春梅通過電話,順利地聯系上了顧守義,顧守義得知她們已經來到北市了, 就跟她們預約了就診時間和地點。
第二天,劉成準時把小張背到了醫院門診,顧守義立即吩咐醫院借給了春梅一輛輪椅車,經過短暫問詢後,顧守義立即安排小張做了抽血檢查,做好了配型和各種準備工作。
於是,小張開始正式接受門診治療了,他每天被劉成和春梅帶到醫院門診治療室,經過兩個小時的的輸液,再從門診病房推回了賓館...

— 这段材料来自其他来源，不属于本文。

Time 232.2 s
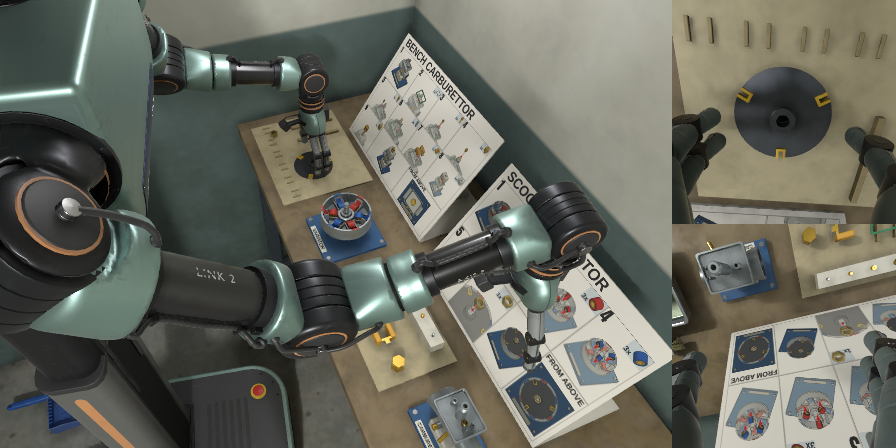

當然,有時候春梅也推著小張在北市街道上逛一逛,欣賞一下這裡繁華的景象。
劉成在遠遠地跟著他們,保護著他們,但他心裡並沒有瀏覽這裡的風景,不禁想起了遠在德江的雪梅,他知道雪梅見自己親自陪春梅來北市,並不開心,假如小張真治不好,那他只能舍棄雪梅而照顧春梅了,雪梅心裡能承受這些嗎?
再說雪梅,她自從劉成和春梅走後,心裡就像丟了魂一樣,整天悶悶不樂的,劉成這一走,她晚上上網都沒心情了,因為那裡沒有了她的劉大哥。
她在公司工作,情緒也不高,而她每次來到自己的辦公桌前,總發現那個花瓶裡都換了一束新鮮的玫瑰花,她知道,這是那個王鐵生乾得,雖然心裡並不接受,但表面也不排斥,每當工作累了,抬頭看看桌角上的新鮮玫瑰花,心裡就感覺一片溫馨,仿佛是劉成捧著玫瑰向她示意呢。
王鐵生偷偷看到了這一切,這給了一種錯誤的信號,以為雪梅正逐漸接受自己呢,不由得心裡竊喜起來了。
由於雪梅在感情上的孤單和無助,對王鐵生的殷勤,也不感覺很厭惡了,這給她以後留下了不可預料的隱患...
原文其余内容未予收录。